Here's a silly overkill way to find the Hilbert function. We compute a graded resolution for the ring $M := k[x_0,x_1,x_2,x_3]/(x_0x_2, x_0x_3, x_1x_2, x_1x_3)$ and then use additivity.

First let's find a resolution for the ideal $I := (x_0 x_2, x_0 x_3, x_1 x_2, x_1 x_3)$. Let $S = k[x_0, x_1, x_2, x_3]$. $I$ has four generators $g_1 := x_0 x_2, g_2 := x_0 x_3, g_3 := x_1 x_2, g_4 := x_1 x_3$, all of degree $2$, so our resolution begins $S(-2)^{\oplus 4} \overset{\varphi_0}{\to} I \to 0$ defined by $e_i \mapsto g_i$, where the $e_i$ are the standard basis vectors. We see that $\varphi_0$ has kernel generated by $$ x_1 e_1 - x_0 e_3, x_3 e_1 - x_2 e_2, x_1 e_2 - x_0 e_4, x_3 e_3 - x_2 e_4 \, . $$ We continue our resolution by defining a map $\varphi_1: S(-3)^{\oplus 4} \to S(-2)^{\oplus 4}$ onto these generators for $\ker(\varphi_0)$. (The twist by $-3$ is necessary to make the map have degree $0$.) This can be written as left multiplication by the matrix $$ \begin{pmatrix} x_1 & x_3 & 0 & 0\\ 0 & -x_2 & x_1 & 0\\ -x_0 & 0 & 0 & x_3\\ 0 & 0 & -x_0 & -x_2 \end{pmatrix} \, . $$ Denoting the standard basis vectors of $S(-3)^{\oplus 4}$ by $f_1, f_2, f_3, f_4$, then $\varphi_1$ has kernel generated by $x_3 f_1 - x_1 f_2 - x_2 f_3 + x_0 f_4$. So the final map in our sequence is $\varphi_2: S(-4) \to S(-3)^{\oplus 4}$, $g_1 \mapsto x_3 f_1 - x_1 f_2 - x_2 f_3 + x_0 f_4$. Thus we have constructed the free resolution $$ 0 \to S(-4) \underset{\varphi_2}{\overset{\begin{pmatrix} x_3\\ -x_1\\ -x_2\\ x_0\end{pmatrix}}{\longrightarrow}} S(-3)^{\oplus 4} \xrightarrow[\varphi_1]{\begin{pmatrix} x_1 & x_3 & 0 & 0\\ 0 & -x_2 & x_1 & 0\\ -x_0 & 0 & 0 & x_3\\ 0 & 0 & -x_0 & -x_2 \end{pmatrix}} S(-2)^{\oplus 4} \underset{\varphi_0}{\to} I \to 0 $$ We can tack on $M$ to the righthand side in order to obtain a resolution for $M$: $$ 0 \to S(-4) \to S(-3)^{\oplus 4} \to S(-2)^{\oplus 4} \to S \overset{\pi}{\to} M \to 0 $$ where $\pi: S \to S/I = M$ is the quotient map.

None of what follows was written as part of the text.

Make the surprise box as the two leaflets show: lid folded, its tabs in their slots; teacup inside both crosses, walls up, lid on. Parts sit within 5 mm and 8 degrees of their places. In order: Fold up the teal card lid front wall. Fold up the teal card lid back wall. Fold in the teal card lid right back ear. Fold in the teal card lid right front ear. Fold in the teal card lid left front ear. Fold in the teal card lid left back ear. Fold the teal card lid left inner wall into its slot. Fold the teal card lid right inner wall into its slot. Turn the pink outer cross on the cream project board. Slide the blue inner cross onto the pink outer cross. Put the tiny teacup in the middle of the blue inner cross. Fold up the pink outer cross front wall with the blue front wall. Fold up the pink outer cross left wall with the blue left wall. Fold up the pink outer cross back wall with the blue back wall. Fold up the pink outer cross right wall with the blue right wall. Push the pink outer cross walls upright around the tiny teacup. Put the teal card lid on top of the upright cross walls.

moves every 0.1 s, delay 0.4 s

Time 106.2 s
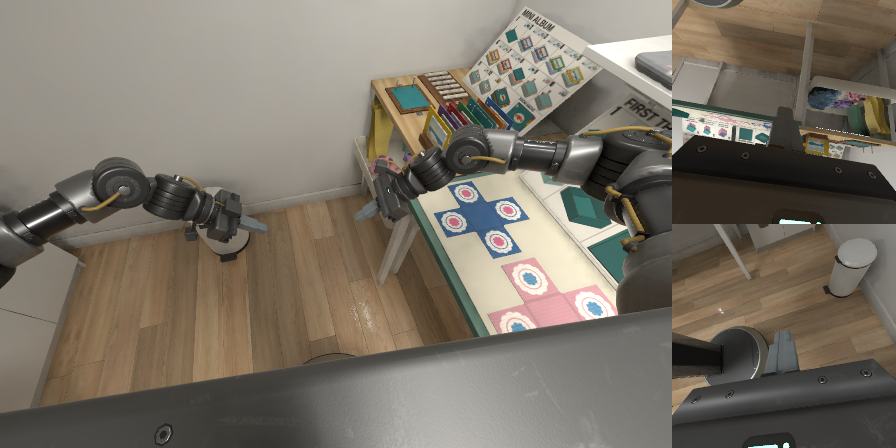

Recall that $S(a)$ has Hilbert function $H_{S(a)}(d) = \binom{3 + a + d}{3}$. (In general for $S = k[x_0, \ldots, x_r]$ we have $H_{S(a)}(d) = \binom{r + a + d}{r}$ by "stars and bars".) By additivity, then \begin{align*} H_M(d) &= \binom{d+3}{3} - 4 \binom{3 - 2 + d}{3} + 4 \binom{3 - 3 + d}{3} - \binom{3 - 4 + d}{3}\\ &= \binom{d+3}{3} - 4 \binom{d+1}{3} + 4 \binom{d}{3} - \binom{d-1}{3} \, . \end{align*} This gives $H_M(0) = 1, H_M(1) = 4, H_M(2) = 6$ and $H_M(3) = 8$, and reduces to $H_M(d) = 2d+2$ for $d \geq 4$.